To be fair, someone else wrote a job description before I took the role – but they hadn’t done the job, and they didn’t really have a deep understanding of what would be involved. The role started as an informal one: I was a senior consultant, and the job was a team lead one – but for a particular long-term team, rather than our usual temporary project teams. Later, the role was formalised, and I applied for it, interviewed, and officially became “Regional Manager” (to some minor applause and a significant number of The Office jokes). I won’t dig up the original job description, because it’s just not relevant – I don’t think I even read it when I applied. It certainly didn’t guide what I did. I knew what needed to be done: I’d already been doing it for years.
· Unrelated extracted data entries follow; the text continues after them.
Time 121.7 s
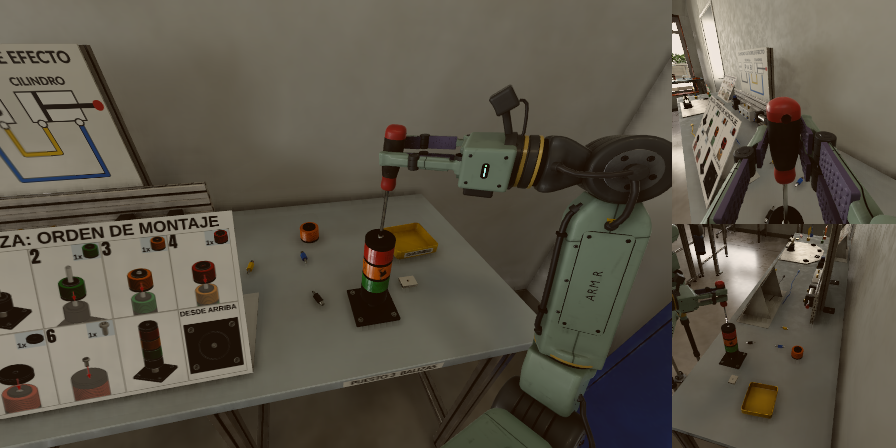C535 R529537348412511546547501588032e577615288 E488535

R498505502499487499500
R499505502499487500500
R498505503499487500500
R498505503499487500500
Having recently resigned, and needing to help find the right person to replace me, I sat down to describe what I actually do. I thought about what my one-up had said when I asked what he expected from me early on. “Happy clients, happy team.” Great advice, but a four-word job description probably won’t cut it! Perhaps reasonably, I started reviewing all the things I spend my time on. First at the day-to-day level, then at the monthly level, then the longer-term things. I looked at what changes I’d helped achieve, and thought about how I helped achieve them. If I can find someone who can keep doing the things I’ve been doing for the past few years, I thought, they’ll keep achieving the success I’ve been achieving!
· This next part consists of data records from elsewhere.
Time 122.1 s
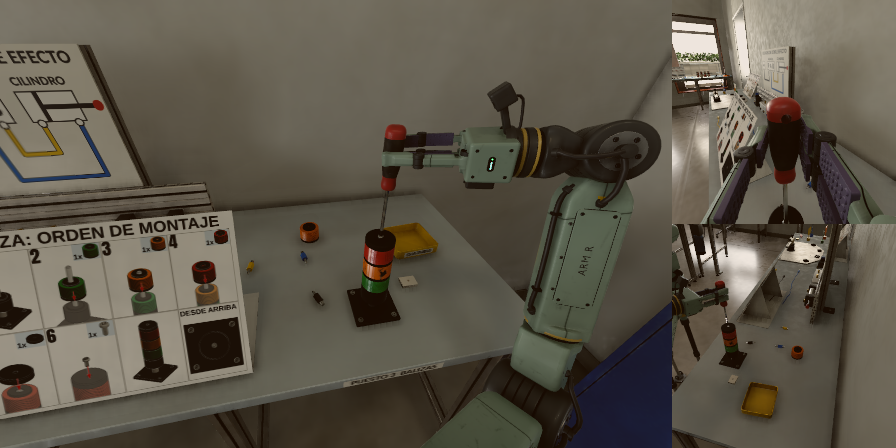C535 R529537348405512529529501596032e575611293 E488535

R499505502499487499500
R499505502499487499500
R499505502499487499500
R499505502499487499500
Perhaps you can see the problem with that idea. Hiring someone to repeat the patterns of the past isn’t necessarily the best way to lead the team into the future. That’s not the lesson here, though – although I’ve just added that article to my backlog. I zoomed out a little – I described the goals I had pursued, and (to a lesser extent) the outcomes I’d been hoping for. I looked forward as well: what outcomes do we need in the future? They’ll be the real responsibilities of my replacement. Or perhaps they’ll even decide they’re not actually the right outcomes, and come up with new ones! That’s the real job.
Anyway, after a few more rounds of zooming in and out, reviewing and editing, and seeking input from my colleagues, I had what I thought was a workable job description. Only there was a problem.
There is no way I would have applied for that job.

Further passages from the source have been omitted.